Note that the regexes are prepared in the annotator initializer, and reused for each new CAS to process, to improve performance.

UIMA pipeline

The UIMA pipeline is defined in a single Java class.

It finds the XML descriptor for the pipeline by looking in the location where BlueMix will unpack the war.

It creates a CAS pool to make it easier to handle multiple concurrent requests, and avoid the overhead of creating a CAS for every request.

Once the pipeline is initialised, it is ready to handle incoming analysis requests.

Once the CAS has passed through the pipeline, the annotations are immediately copied out of the CAS into a POJO, so that the CAS can be returned to the pool.

REST API

The war file deployed to BlueMix contains a web.xml which specifies the servlet that implements the REST API.

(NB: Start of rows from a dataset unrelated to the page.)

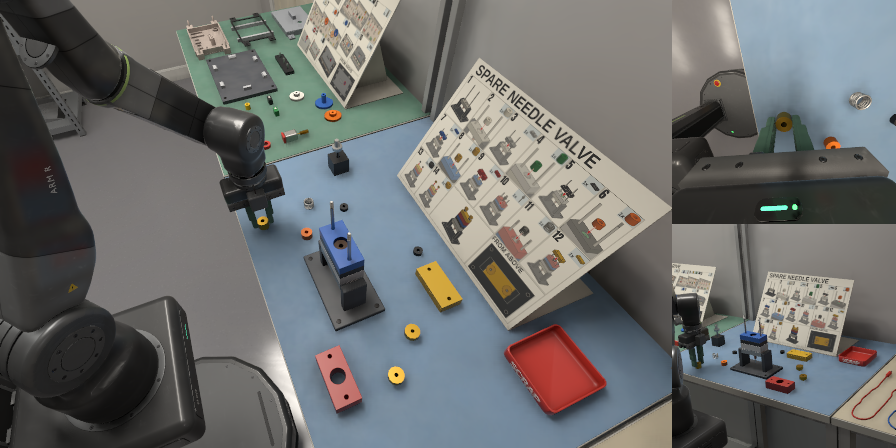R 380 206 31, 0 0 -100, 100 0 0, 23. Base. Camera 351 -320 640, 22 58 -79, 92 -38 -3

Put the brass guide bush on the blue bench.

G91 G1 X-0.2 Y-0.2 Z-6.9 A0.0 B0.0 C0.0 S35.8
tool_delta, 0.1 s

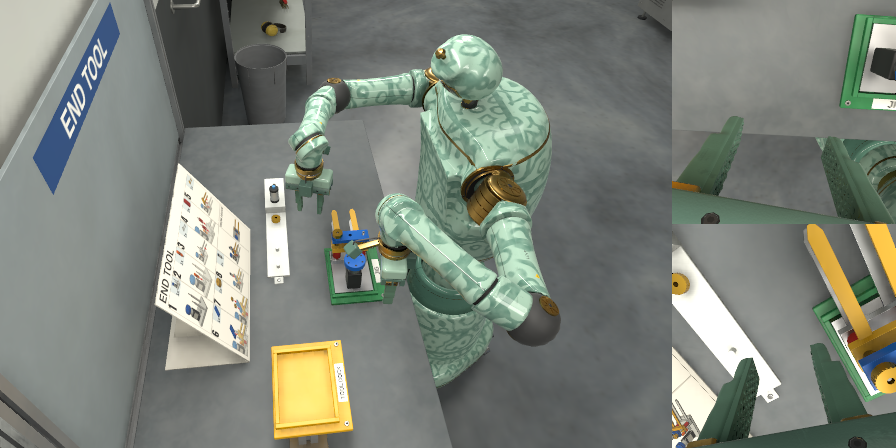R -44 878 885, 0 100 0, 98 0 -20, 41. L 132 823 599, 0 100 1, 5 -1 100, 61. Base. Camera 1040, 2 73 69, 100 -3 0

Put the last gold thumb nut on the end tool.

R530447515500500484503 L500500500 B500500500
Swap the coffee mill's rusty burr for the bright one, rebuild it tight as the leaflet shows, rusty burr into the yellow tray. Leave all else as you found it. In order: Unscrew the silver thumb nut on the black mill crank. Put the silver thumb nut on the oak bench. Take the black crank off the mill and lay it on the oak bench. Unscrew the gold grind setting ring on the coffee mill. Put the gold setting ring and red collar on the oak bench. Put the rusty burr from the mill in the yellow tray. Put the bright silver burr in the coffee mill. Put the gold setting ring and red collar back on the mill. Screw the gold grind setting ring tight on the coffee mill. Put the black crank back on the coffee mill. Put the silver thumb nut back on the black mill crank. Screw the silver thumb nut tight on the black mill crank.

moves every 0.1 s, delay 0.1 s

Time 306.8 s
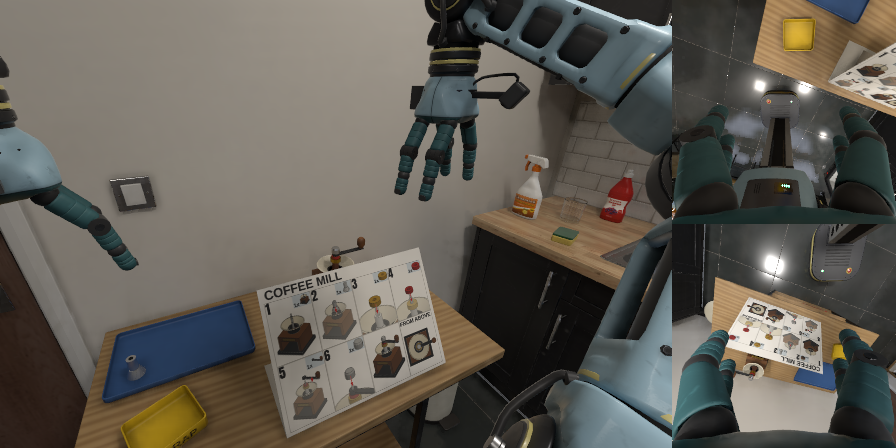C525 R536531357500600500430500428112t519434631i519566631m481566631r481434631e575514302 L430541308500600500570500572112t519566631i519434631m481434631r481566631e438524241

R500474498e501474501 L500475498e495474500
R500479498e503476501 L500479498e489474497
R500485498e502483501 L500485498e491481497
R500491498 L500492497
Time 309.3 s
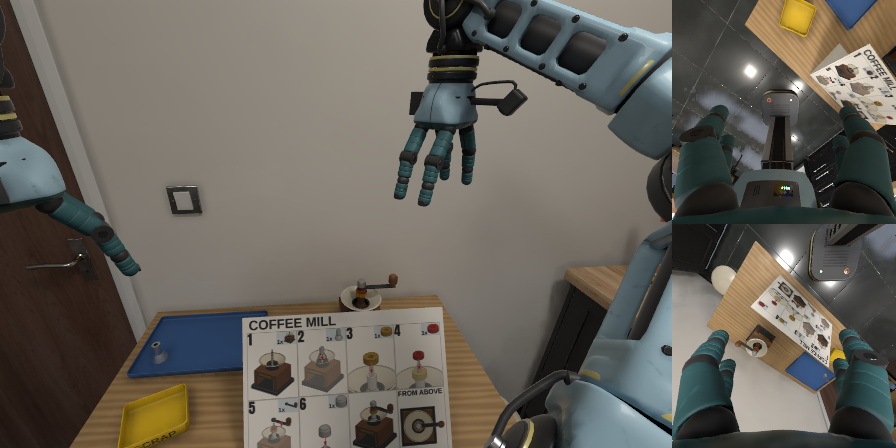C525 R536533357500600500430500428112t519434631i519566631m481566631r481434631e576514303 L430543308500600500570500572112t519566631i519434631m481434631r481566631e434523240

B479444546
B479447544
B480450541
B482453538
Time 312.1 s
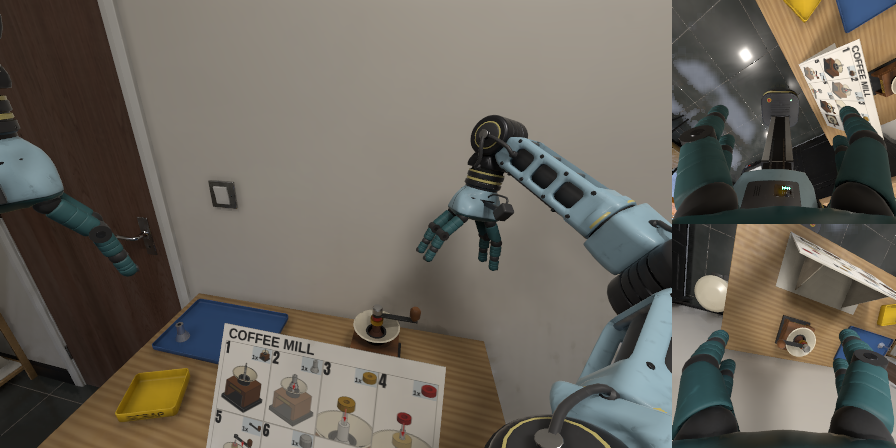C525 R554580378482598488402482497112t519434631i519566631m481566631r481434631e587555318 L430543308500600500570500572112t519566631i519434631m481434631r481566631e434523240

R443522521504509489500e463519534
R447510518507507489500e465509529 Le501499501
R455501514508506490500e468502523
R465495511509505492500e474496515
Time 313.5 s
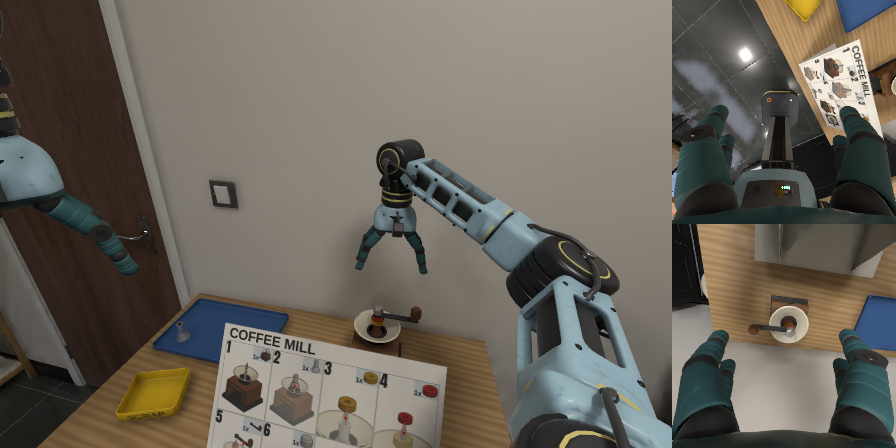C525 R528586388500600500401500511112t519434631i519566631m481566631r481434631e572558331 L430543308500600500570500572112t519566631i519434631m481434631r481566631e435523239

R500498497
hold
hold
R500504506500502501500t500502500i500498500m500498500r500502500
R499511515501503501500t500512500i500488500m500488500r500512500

I’m using Wink to implement the API. The servlet definition in the web.xml specifies where to find the list of API endpoints and the URL where the API should be.

The list of API endpoints is a list of classes that Wink uses. There is only one API endpoint, so only one class listed.

The API implementation is a very thin wrapper around the Pipeline class.

Everything is defined using annotations, and Wink handles turning the response into a JSON payload.

That’s it

I think that’s pretty much it.

I’ve added a simple front-end webpage, with a script to submit API requests for people who don’t want to do it with something like curl.

It’s live at uimahelloworld.mybluemix.net.

Like I said, it’s very simple. The Java itself isn’t particularly complex. My reason for sharing it was to provide a boilerplate config for defining a UIMA analytics pipeline, wrapping it in a REST API, and deploying it to BlueMix.

Once you’ve got that working, you can do text analytics in BlueMix as complex as whatever you can dream up for your annotators.

When I get time, I’ll write a follow-up post sharing what that could look like.